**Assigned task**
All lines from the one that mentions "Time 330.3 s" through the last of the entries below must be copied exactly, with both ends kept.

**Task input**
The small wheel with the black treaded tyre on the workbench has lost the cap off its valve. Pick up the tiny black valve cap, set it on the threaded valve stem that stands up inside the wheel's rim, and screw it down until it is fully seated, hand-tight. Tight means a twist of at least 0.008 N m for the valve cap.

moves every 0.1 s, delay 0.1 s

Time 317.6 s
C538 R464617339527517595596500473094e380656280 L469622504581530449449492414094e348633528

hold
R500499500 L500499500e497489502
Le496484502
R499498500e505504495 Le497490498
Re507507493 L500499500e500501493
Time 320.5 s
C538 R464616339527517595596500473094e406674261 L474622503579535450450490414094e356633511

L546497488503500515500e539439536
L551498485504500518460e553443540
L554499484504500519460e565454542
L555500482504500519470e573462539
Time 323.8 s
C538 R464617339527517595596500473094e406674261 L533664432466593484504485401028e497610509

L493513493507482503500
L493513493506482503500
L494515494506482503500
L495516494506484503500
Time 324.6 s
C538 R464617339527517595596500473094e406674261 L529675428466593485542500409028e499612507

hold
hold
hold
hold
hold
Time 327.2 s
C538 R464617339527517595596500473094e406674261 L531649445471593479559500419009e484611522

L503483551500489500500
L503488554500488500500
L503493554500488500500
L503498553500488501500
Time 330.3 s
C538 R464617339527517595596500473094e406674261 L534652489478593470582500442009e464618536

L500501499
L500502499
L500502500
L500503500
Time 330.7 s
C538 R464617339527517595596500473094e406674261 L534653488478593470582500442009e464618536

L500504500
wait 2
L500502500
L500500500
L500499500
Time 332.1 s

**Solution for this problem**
Time 330.3 s
C538 R464617339527517595596500473094e406674261 L534652489478593470582500442009e464618536

L500501499
L500502499
L500502500
L500503500
Time 330.7 s
C538 R464617339527517595596500473094e406674261 L534653488478593470582500442009e464618536

L500504500
wait 2
L500502500
L500500500
L500499500
Time 332.1 s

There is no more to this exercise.